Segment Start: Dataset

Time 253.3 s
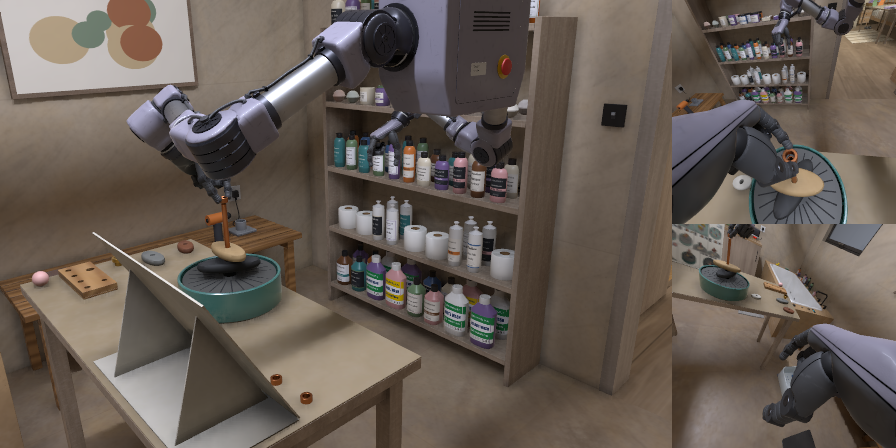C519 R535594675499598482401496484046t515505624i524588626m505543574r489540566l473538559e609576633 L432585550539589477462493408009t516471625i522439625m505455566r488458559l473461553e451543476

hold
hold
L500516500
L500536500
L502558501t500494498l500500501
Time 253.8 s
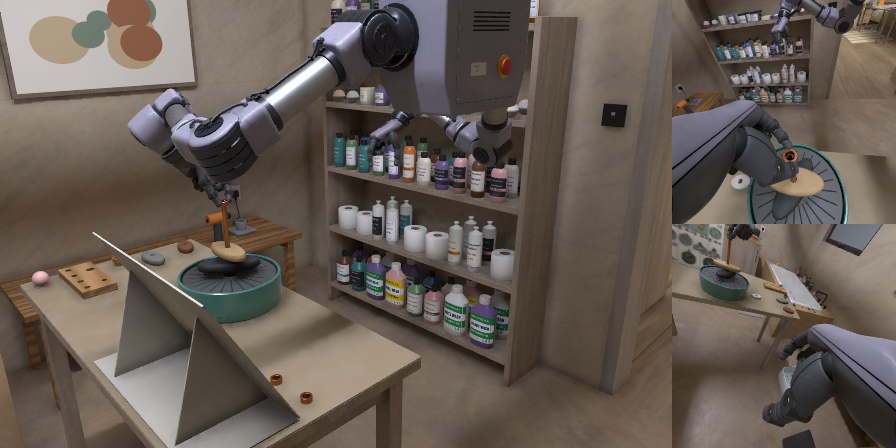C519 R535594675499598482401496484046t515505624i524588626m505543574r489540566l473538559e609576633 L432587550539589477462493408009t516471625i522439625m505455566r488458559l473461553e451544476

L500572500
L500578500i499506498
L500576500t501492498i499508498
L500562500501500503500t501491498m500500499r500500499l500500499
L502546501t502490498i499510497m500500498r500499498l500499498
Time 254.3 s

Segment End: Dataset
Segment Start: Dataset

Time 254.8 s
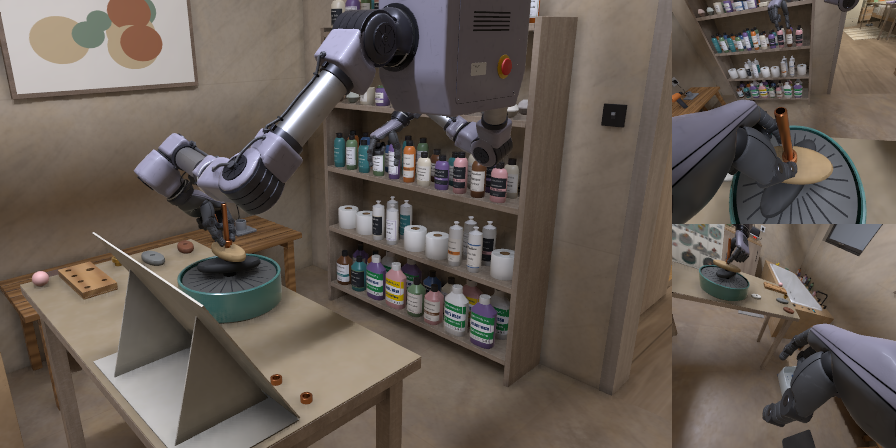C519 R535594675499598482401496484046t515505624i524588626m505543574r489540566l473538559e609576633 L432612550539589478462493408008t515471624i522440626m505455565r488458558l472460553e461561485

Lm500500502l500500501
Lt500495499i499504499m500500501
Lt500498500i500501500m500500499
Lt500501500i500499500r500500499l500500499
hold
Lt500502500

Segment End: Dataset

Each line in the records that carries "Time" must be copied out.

Time 253.3 s
Time 253.8 s
Time 254.3 s
Time 254.8 s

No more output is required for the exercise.